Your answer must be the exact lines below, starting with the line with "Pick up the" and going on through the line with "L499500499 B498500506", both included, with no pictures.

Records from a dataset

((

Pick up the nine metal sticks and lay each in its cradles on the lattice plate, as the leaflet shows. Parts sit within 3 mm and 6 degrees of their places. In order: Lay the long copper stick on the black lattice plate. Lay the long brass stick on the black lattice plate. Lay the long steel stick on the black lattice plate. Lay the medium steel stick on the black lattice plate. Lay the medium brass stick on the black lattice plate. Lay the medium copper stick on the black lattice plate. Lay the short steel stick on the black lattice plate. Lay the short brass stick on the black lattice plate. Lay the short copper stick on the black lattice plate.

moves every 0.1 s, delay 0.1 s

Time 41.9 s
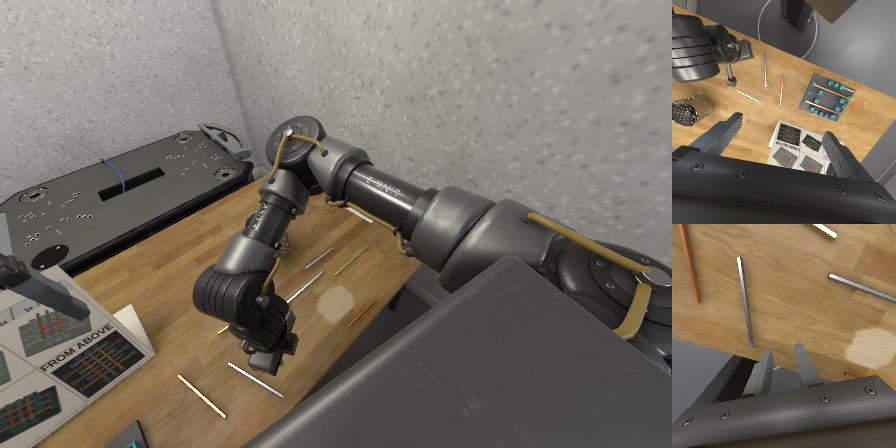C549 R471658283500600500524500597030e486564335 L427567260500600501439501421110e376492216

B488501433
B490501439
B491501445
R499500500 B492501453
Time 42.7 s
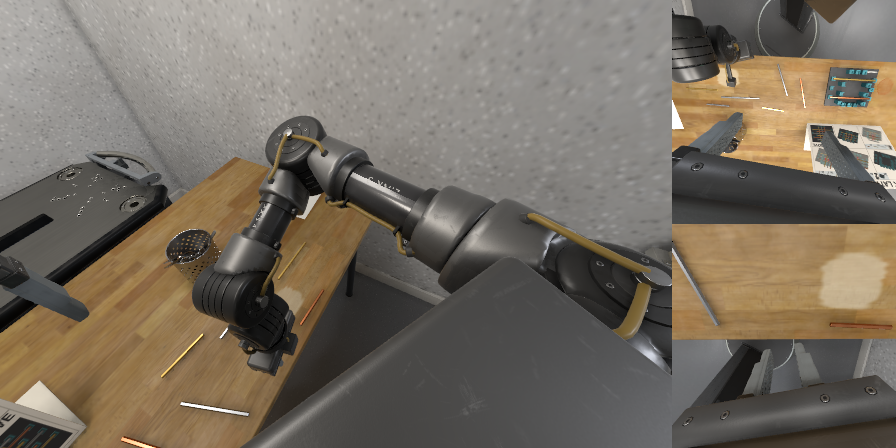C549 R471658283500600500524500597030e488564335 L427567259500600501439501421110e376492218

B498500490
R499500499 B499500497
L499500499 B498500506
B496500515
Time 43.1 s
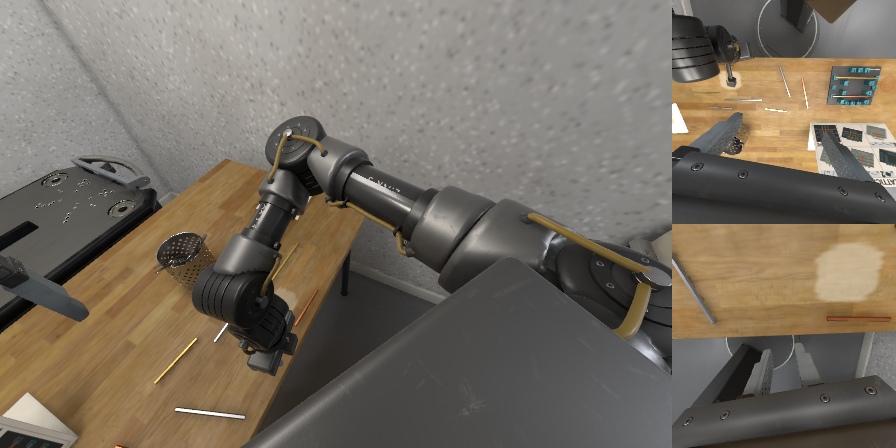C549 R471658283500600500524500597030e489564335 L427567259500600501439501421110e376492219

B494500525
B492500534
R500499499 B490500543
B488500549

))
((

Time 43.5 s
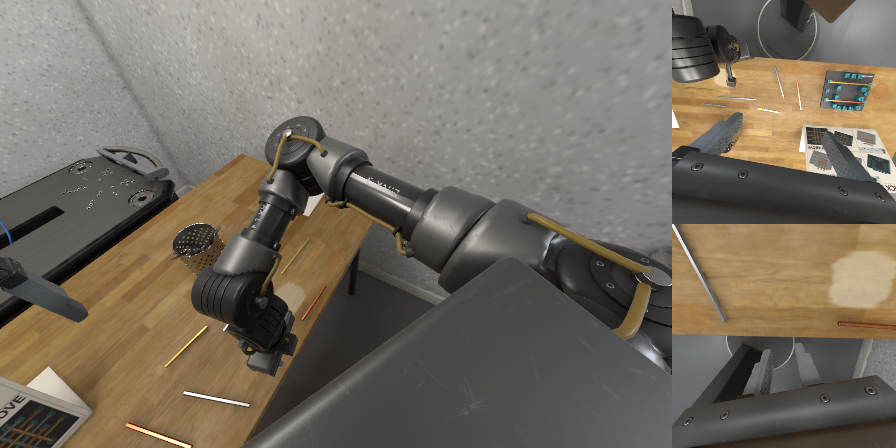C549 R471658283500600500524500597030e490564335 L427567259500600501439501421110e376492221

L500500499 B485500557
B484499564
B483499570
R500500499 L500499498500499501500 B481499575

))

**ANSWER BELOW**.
Pick up the nine metal sticks and lay each in its cradles on the lattice plate, as the leaflet shows. Parts sit within 3 mm and 6 degrees of their places. In order: Lay the long copper stick on the black lattice plate. Lay the long brass stick on the black lattice plate. Lay the long steel stick on the black lattice plate. Lay the medium steel stick on the black lattice plate. Lay the medium brass stick on the black lattice plate. Lay the medium copper stick on the black lattice plate. Lay the short steel stick on the black lattice plate. Lay the short brass stick on the black lattice plate. Lay the short copper stick on the black lattice plate.

moves every 0.1 s, delay 0.1 s

Time 41.9 s
C549 R471658283500600500524500597030e486564335 L427567260500600501439501421110e376492216

B488501433
B490501439
B491501445
R499500500 B492501453
Time 42.7 s
C549 R471658283500600500524500597030e488564335 L427567259500600501439501421110e376492218

B498500490
R499500499 B499500497
L499500499 B498500506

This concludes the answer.